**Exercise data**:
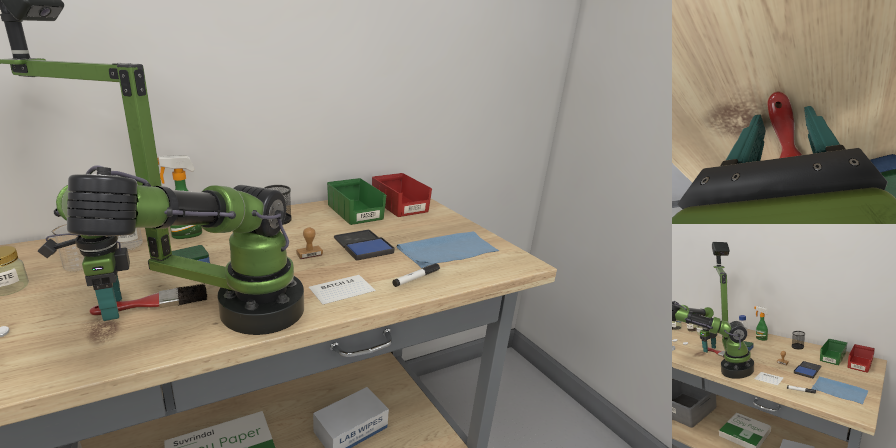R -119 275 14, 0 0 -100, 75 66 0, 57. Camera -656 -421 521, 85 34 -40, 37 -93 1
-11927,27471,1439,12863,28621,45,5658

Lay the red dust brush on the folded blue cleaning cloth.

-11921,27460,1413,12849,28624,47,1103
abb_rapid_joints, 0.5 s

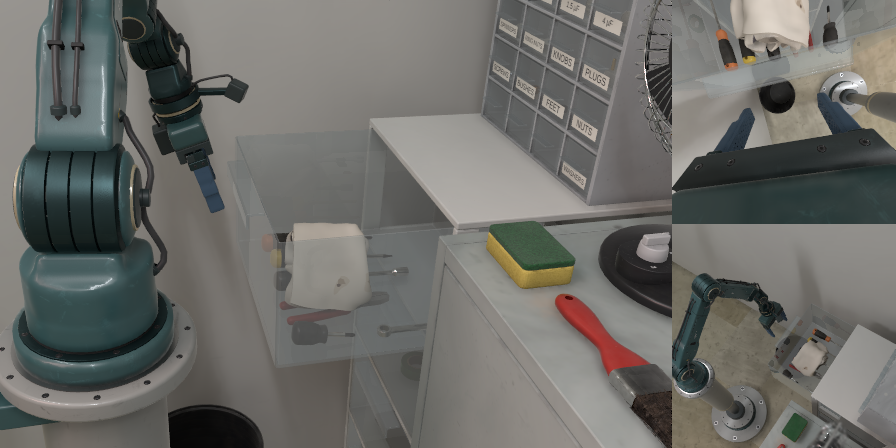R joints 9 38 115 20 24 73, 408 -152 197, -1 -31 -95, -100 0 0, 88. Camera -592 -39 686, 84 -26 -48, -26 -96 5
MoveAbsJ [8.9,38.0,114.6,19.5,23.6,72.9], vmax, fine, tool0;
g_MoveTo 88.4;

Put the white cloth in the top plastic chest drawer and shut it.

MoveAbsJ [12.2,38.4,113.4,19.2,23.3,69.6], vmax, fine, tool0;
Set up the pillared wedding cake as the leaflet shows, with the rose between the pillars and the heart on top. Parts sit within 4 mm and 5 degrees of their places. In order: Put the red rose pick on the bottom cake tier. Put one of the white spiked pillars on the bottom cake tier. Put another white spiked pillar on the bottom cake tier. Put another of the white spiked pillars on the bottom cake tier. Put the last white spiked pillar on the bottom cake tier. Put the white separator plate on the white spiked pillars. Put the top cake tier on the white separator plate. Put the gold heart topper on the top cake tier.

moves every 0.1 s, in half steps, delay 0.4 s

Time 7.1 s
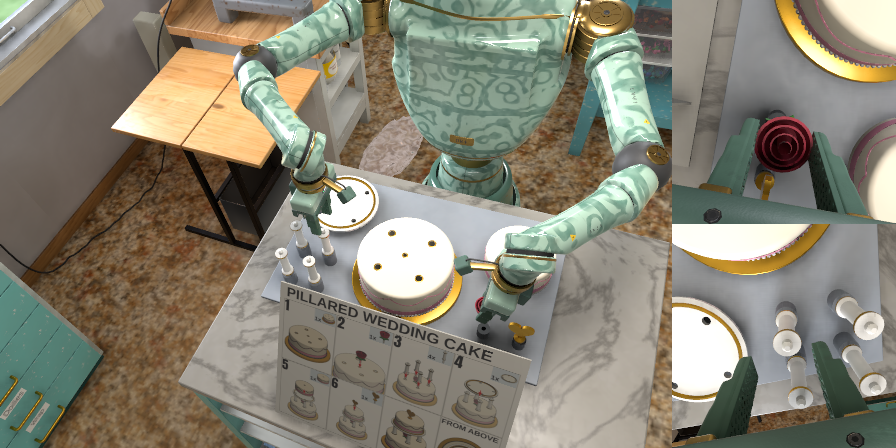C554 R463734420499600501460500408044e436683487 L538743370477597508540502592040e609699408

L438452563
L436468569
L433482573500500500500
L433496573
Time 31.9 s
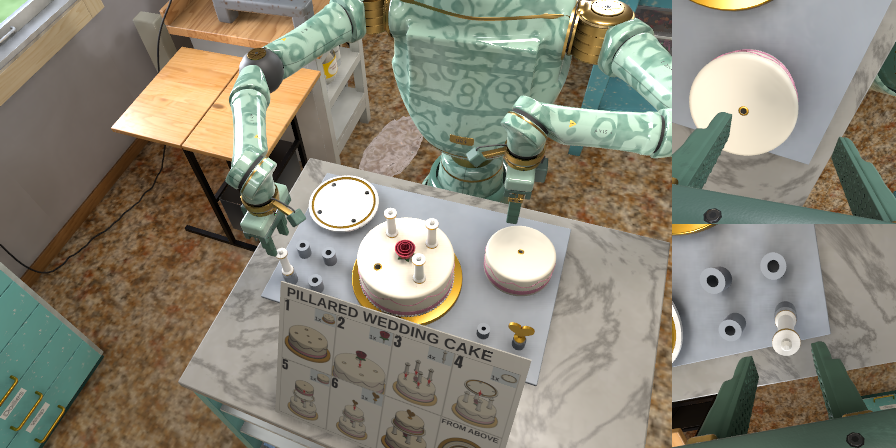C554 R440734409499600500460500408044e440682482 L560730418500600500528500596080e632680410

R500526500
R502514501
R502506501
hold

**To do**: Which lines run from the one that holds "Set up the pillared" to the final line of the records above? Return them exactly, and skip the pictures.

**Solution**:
Set up the pillared wedding cake as the leaflet shows, with the rose between the pillars and the heart on top. Parts sit within 4 mm and 5 degrees of their places. In order: Put the red rose pick on the bottom cake tier. Put one of the white spiked pillars on the bottom cake tier. Put another white spiked pillar on the bottom cake tier. Put another of the white spiked pillars on the bottom cake tier. Put the last white spiked pillar on the bottom cake tier. Put the white separator plate on the white spiked pillars. Put the top cake tier on the white separator plate. Put the gold heart topper on the top cake tier.

moves every 0.1 s, in half steps, delay 0.4 s

Time 7.1 s
C554 R463734420499600501460500408044e436683487 L538743370477597508540502592040e609699408

L438452563
L436468569
L433482573500500500500
L433496573
Time 31.9 s
C554 R440734409499600500460500408044e440682482 L560730418500600500528500596080e632680410

R500526500
R502514501
R502506501
hold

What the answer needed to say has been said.